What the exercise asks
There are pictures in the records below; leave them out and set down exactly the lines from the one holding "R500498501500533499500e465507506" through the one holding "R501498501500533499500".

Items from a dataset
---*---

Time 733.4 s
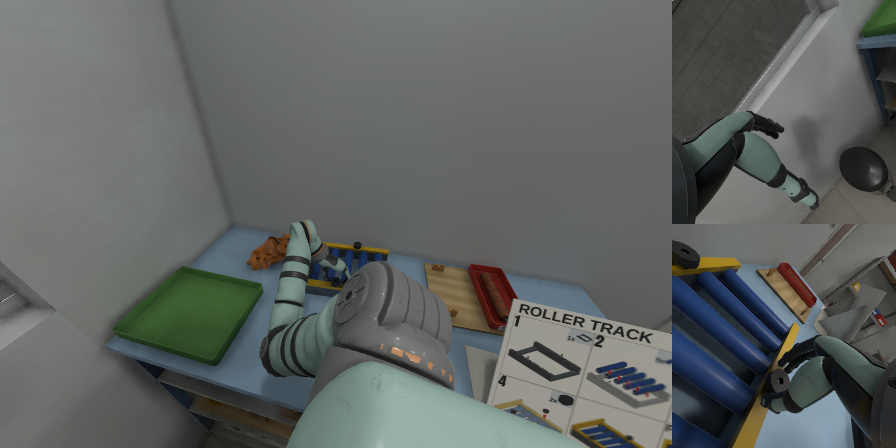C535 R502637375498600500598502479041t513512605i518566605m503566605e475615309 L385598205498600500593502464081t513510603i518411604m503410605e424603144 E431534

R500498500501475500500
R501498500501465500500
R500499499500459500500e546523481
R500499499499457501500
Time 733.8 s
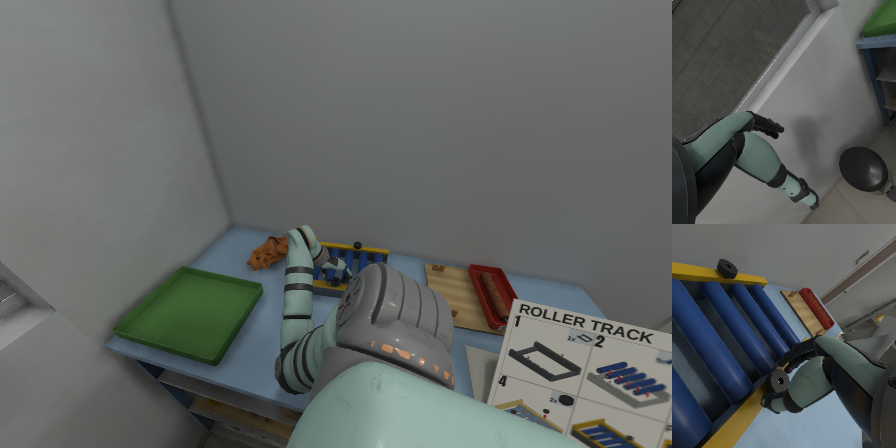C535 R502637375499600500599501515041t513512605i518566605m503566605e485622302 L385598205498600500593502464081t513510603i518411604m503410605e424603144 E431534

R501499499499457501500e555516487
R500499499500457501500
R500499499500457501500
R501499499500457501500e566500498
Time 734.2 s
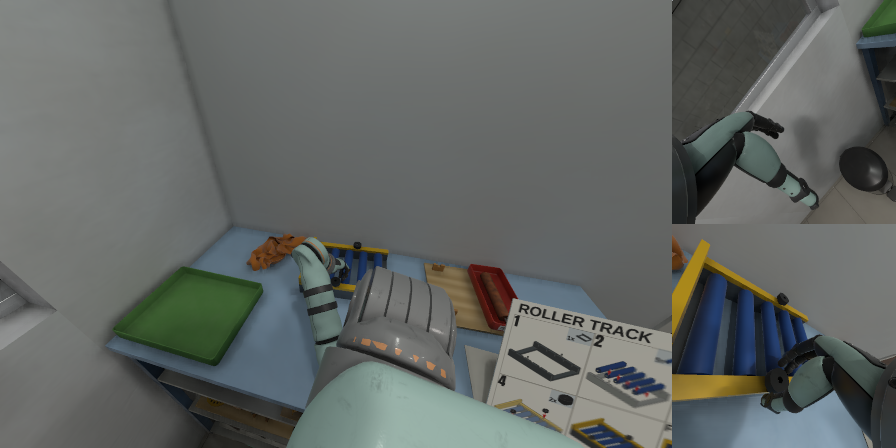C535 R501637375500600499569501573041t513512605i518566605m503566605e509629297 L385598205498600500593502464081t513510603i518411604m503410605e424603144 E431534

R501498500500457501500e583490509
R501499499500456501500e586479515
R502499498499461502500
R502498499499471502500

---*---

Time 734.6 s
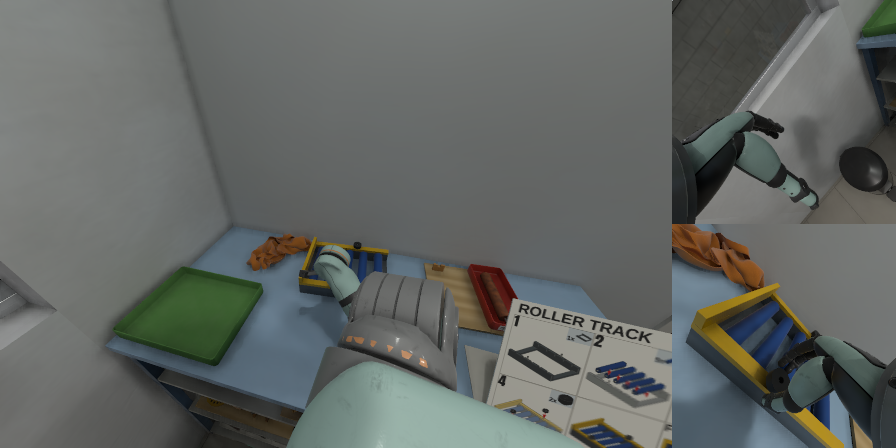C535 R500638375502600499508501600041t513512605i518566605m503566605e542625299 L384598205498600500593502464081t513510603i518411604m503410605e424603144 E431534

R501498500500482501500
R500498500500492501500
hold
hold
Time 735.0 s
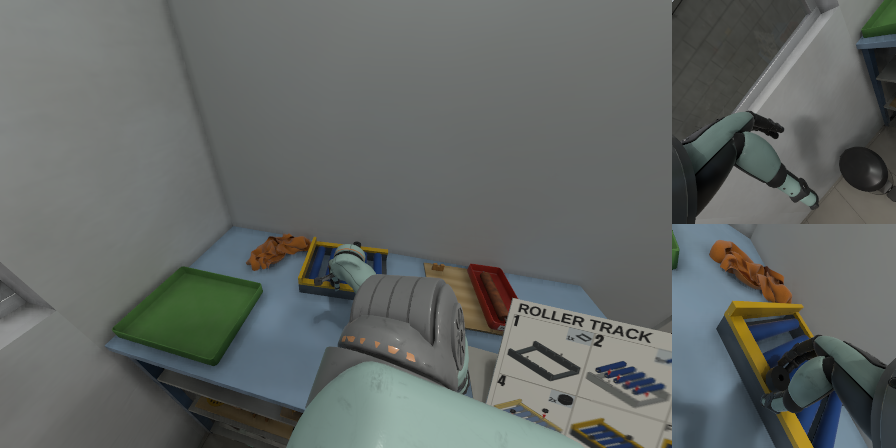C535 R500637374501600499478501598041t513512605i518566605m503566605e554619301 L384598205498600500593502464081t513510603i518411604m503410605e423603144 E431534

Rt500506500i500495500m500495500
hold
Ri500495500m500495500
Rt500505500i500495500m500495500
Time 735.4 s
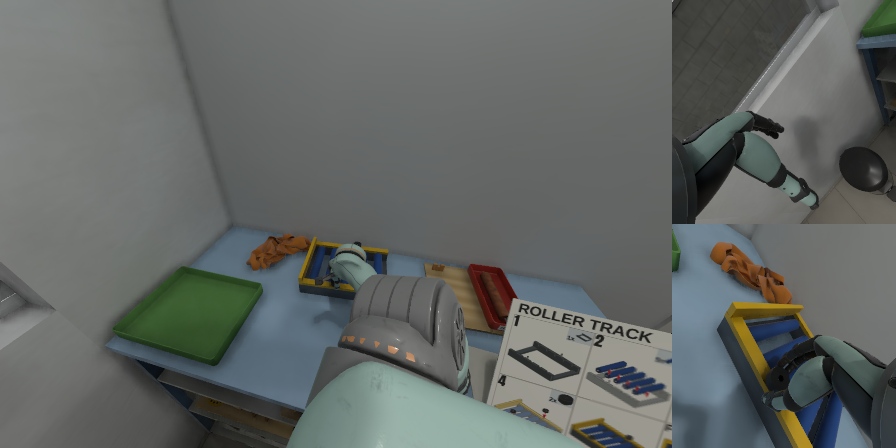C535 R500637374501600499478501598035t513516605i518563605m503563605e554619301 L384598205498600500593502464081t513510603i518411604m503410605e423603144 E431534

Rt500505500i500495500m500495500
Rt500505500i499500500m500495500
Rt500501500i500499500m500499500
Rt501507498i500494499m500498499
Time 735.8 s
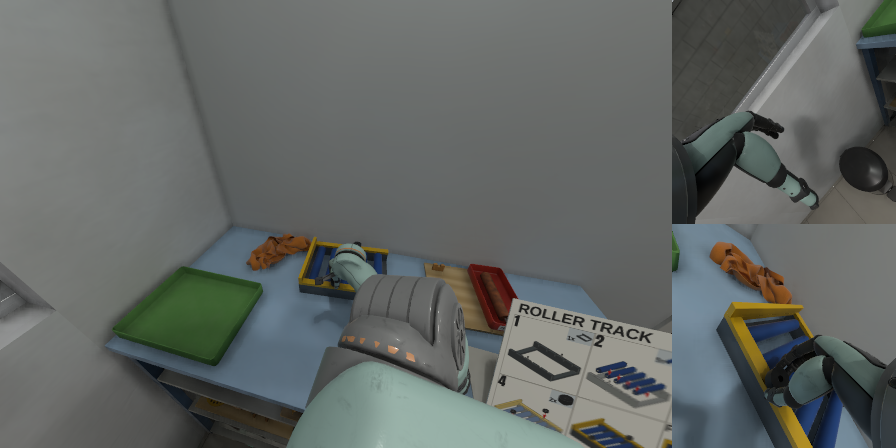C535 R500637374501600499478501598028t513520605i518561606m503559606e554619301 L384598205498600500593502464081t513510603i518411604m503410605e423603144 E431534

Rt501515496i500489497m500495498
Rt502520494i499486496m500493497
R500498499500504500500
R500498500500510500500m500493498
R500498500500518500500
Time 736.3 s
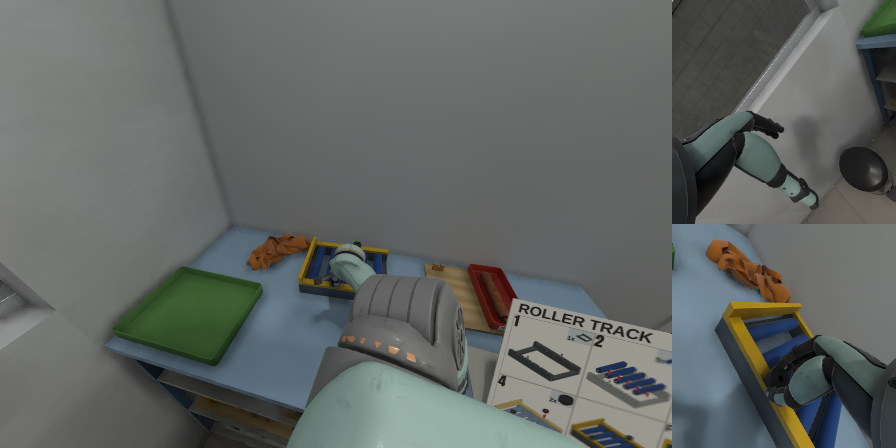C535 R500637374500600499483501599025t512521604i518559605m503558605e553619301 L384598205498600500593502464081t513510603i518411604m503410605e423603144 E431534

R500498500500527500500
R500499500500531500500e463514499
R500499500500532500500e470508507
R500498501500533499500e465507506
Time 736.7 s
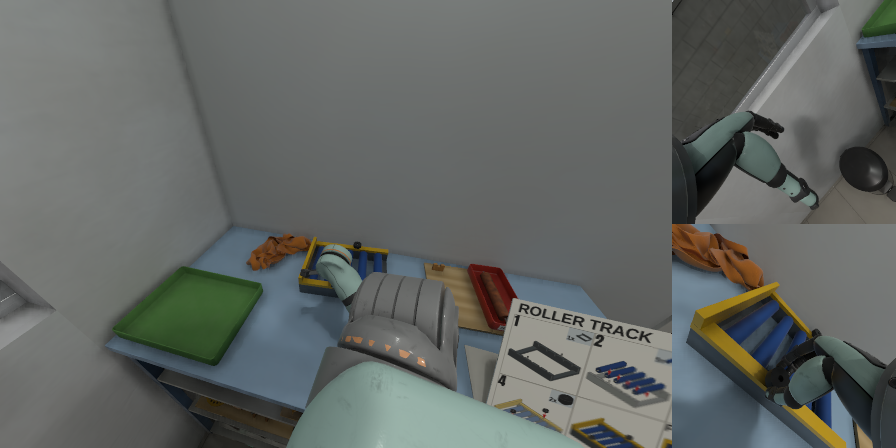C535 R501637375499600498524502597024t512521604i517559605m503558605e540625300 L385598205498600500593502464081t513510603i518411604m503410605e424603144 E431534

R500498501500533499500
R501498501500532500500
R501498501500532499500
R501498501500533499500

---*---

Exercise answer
R500498501500533499500e465507506
Time 736.7 s
C535 R501637375499600498524502597024t512521604i517559605m503558605e540625300 L385598205498600500593502464081t513510603i518411604m503410605e424603144 E431534

R500498501500533499500
R501498501500532500500
R501498501500532499500
R501498501500533499500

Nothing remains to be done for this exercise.